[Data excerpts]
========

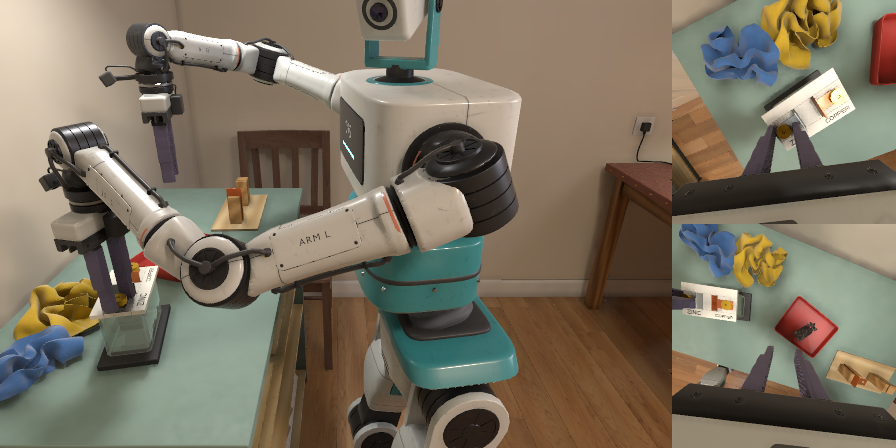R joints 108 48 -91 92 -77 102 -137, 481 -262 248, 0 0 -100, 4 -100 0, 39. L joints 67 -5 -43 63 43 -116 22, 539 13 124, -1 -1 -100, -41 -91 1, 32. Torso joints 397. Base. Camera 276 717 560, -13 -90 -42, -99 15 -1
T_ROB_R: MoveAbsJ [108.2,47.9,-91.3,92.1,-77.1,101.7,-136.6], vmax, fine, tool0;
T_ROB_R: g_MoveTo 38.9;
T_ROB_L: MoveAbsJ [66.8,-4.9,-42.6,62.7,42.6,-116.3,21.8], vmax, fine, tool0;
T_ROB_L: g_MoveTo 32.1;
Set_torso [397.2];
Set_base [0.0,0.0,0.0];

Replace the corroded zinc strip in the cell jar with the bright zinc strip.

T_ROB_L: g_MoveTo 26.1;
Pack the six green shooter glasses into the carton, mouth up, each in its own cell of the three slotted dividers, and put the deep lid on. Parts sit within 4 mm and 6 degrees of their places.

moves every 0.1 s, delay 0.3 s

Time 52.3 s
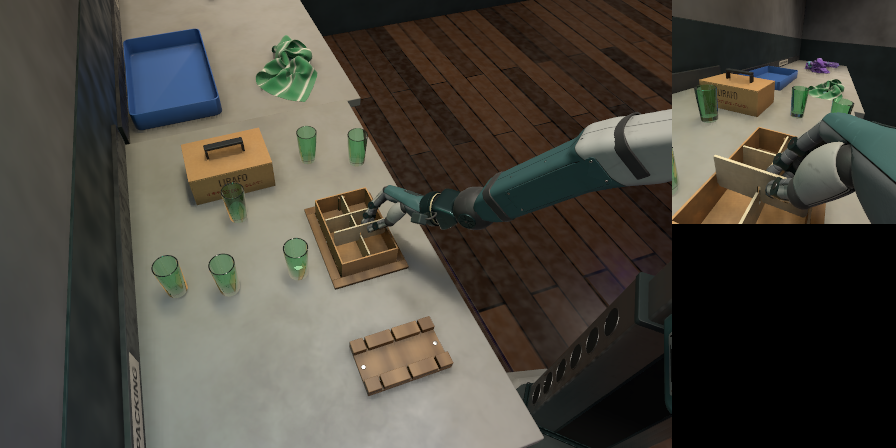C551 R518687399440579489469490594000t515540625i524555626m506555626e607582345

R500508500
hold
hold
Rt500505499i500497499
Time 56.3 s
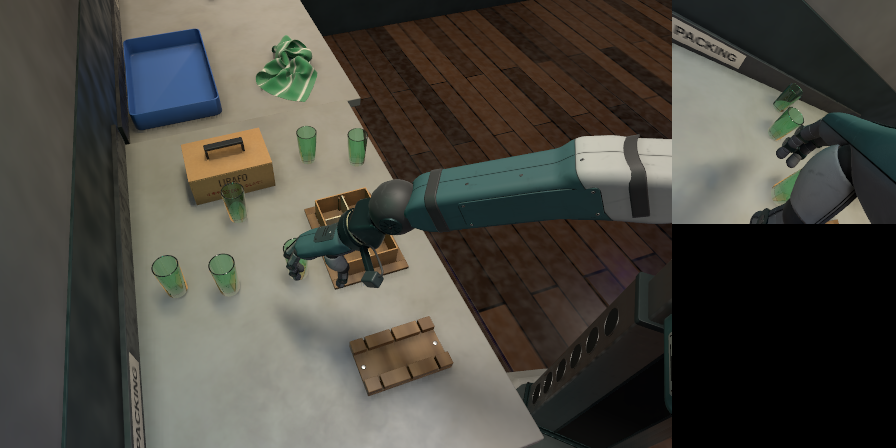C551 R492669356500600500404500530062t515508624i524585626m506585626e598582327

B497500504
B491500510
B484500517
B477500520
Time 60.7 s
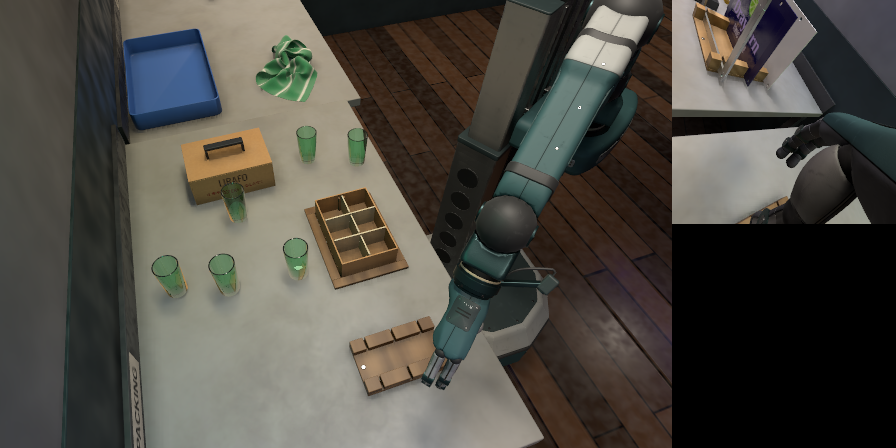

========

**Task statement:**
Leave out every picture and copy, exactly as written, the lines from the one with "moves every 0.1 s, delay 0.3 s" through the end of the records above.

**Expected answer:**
moves every 0.1 s, delay 0.3 s

Time 52.3 s
C551 R518687399440579489469490594000t515540625i524555626m506555626e607582345

R500508500
hold
hold
Rt500505499i500497499
Time 56.3 s
C551 R492669356500600500404500530062t515508624i524585626m506585626e598582327

B497500504
B491500510
B484500517
B477500520
Time 60.7 s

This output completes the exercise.